Further, exemption from specific types of duties include:
- items such as goods imported into Ukrainian customs territory within the framework of international technical assistance in accordance with international treaties;
- goods (raw materials, products, machinery and equipment) coming to Ukraine under international technical assistance given on a free and irrevocable basis for further service;
- preparation for decommissioning and decommissioning of power-generating units of the Chernobyl nuclear power station;
- goods or items paid for at the expense of grants (sub-grants) provided under the Global Fund to Fight AIDS, Tuberculosis and Malaria programme in Ukraine; and
- goods treated as humanitarian aid and goods imported into Ukrainian customs territory or the Ukrainian Red Cross Society.
Furthermore, a temporary admission regime (article 103 of the Customs Code of Ukraine) has been introduced. Goods subject to this regime shall be fully or partially exempted from the payment of import duties. The list of such goods is prescribed in articles 105 and 189 of the Customs Code of Ukraine and in Annexes В.1-В.9, С and D of the convention on temporary admission.Challenge
Where can customs decisions be challenged in your jurisdiction? What are the procedures?

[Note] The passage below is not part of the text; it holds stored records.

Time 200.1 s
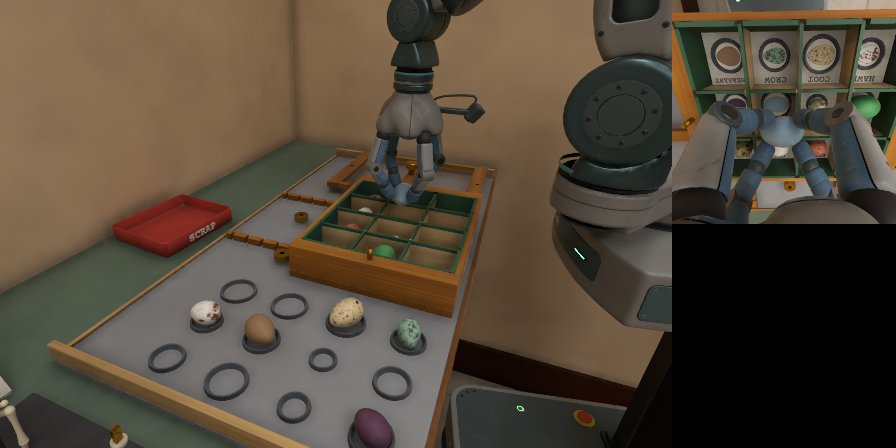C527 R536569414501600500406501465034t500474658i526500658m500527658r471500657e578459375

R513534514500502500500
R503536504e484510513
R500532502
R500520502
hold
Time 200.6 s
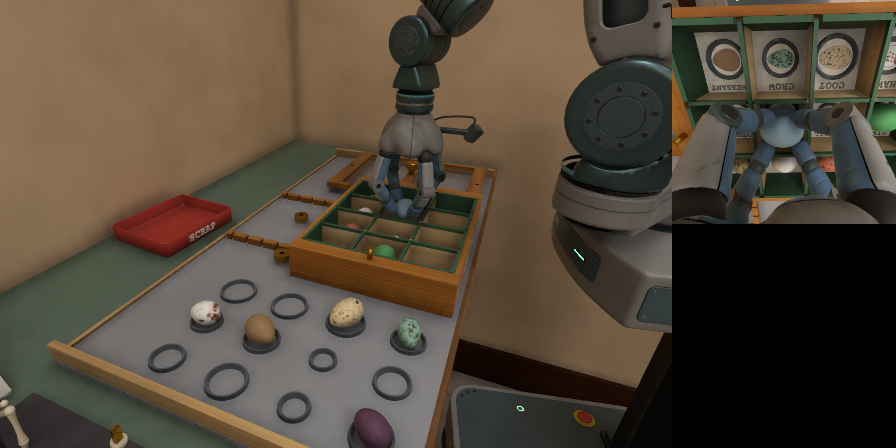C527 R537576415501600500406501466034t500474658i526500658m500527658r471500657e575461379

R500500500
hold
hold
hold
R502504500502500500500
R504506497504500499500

The Customs Code of Ukraine No. 4495-VI of 13 March 2012, has been in force since 1 June 2012 (last amended 4 April 2018). With regard to challenging the actions of customs authorities, the Customs Code envisages two types of appeal: the first is a pre-trial appeal of the decisions, acts and omissions of the customs authorities; the second (article 29 of the Customs Code) is a judicial procedure, which is regulated by separate law. Article 29 states also that if the decisions, acts or omissions by a state fiscal authority or its officials are appealed both at a supreme authority (superior public official) and in court and the court initiates a legal proceeding, such appeal shall no longer be proceeded by the said supreme authority (superior public official). Article 24 of the Customs Code contains the list of decisions, acts and omissions that may be challenged. Moreover, in comparison to the previous version of the Customs Code, such list includes not only particular decisions of customs authorities on the customs issues that may be challenged, but also the decisions that satisfy or refuse to satisfy the complaints of legal or natural persons.

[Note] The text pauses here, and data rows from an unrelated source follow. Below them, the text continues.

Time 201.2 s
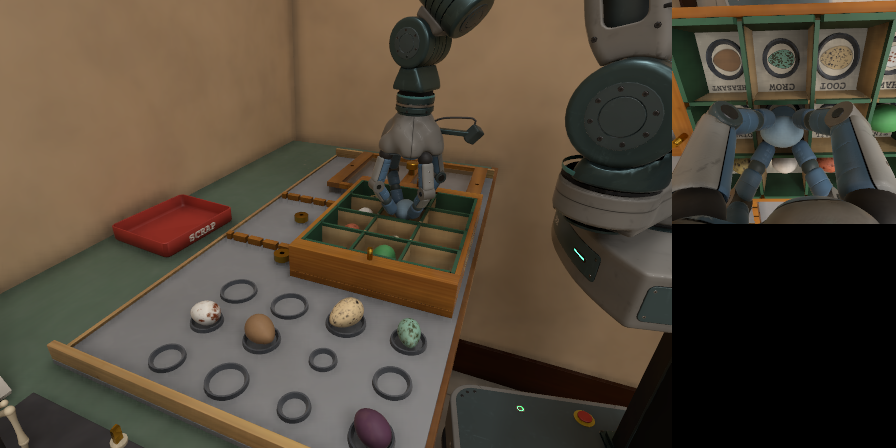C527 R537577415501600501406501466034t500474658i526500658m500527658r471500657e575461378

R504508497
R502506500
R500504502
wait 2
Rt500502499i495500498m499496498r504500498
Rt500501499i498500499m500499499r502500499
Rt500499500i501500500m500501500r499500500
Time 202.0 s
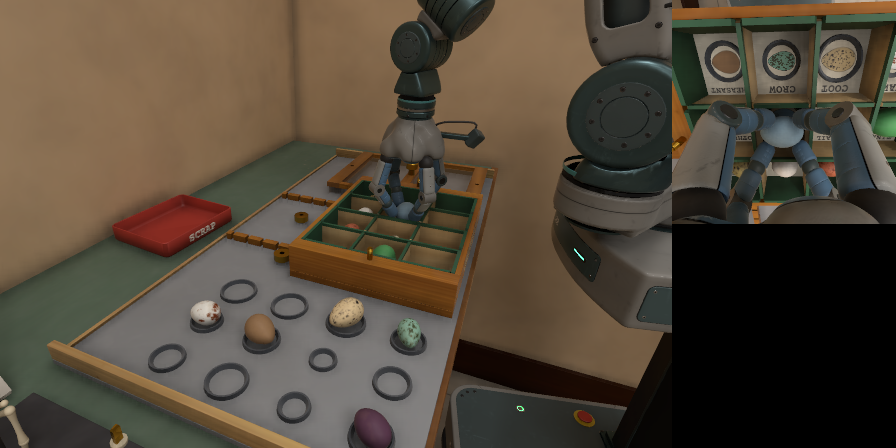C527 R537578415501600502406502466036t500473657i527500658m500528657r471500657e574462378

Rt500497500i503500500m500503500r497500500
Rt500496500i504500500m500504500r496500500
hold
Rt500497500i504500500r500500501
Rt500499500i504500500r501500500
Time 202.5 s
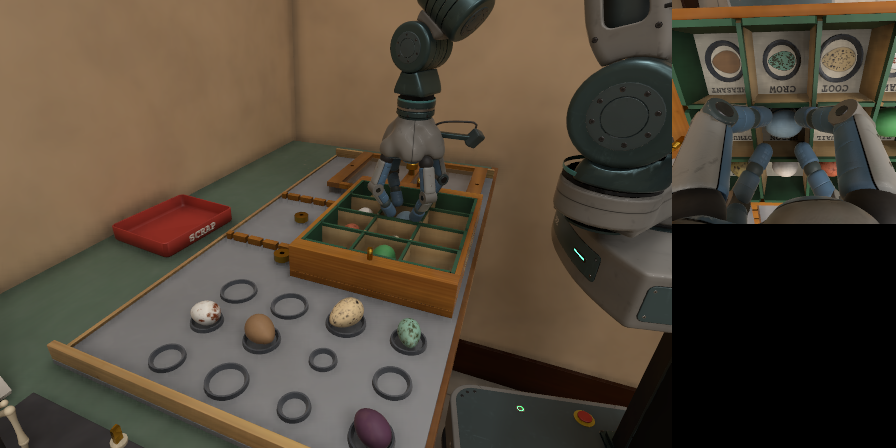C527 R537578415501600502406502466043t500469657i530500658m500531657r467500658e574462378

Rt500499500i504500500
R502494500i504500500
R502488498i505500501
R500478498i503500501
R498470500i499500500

Decisions, acts and omissions may be appealed to higher authorities and officials. Superior public officials in respect of the officials and other employees of the state fiscal authorities are the chief executives of those authorities. Higher authorities are the following:
- for customs officials – the heads of the customs authorities;
- for customs posts – the head of that branch of customs posts;
- for customs of the specialised customs authorities and customs organisations – the State Fiscal Service; and
- for the State Fiscal Service – the Ministry of Finance.

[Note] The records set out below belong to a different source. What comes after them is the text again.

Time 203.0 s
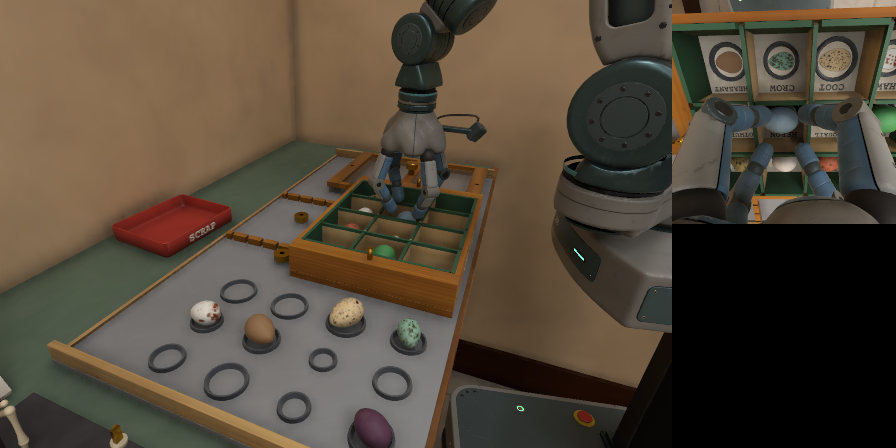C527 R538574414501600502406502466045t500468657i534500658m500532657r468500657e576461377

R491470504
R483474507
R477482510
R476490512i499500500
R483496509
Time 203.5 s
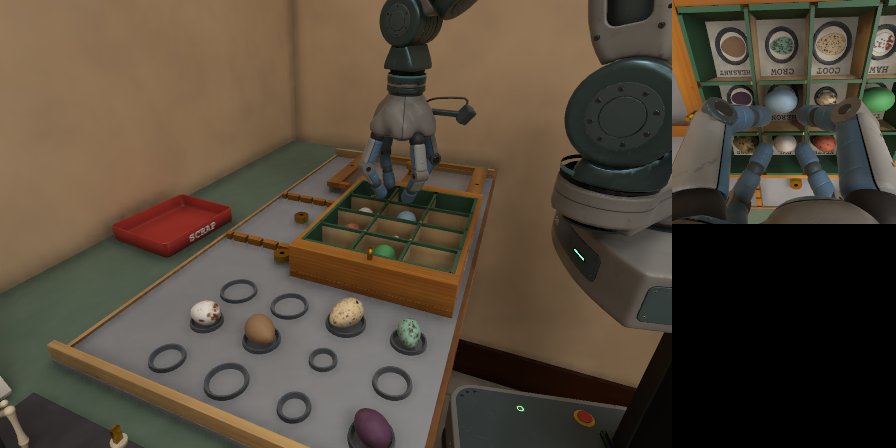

Requirements regarding the form and content of the complaints, the terms of their submission, and the procedure and terms for their consideration, as well as liability for illegal actions related to submission and consideration of the complaints, are determined by Law of Ukraine No. 393/96-BP on Public Appeals. A duly submitted complaint on the decision, act or omission of the customs authority shall be considered for not more than one month (maybe urgently or within 15 days), but maybe extended to up to 45 days. Moreover, the term of consideration maybe even shorter if the citizen duly substantiates the reason. A complaint shall be submitted within one year after the decision is adopted, but not later than one month after notification of the decision. The judicial procedure implies filing the case before the relevant administrative court.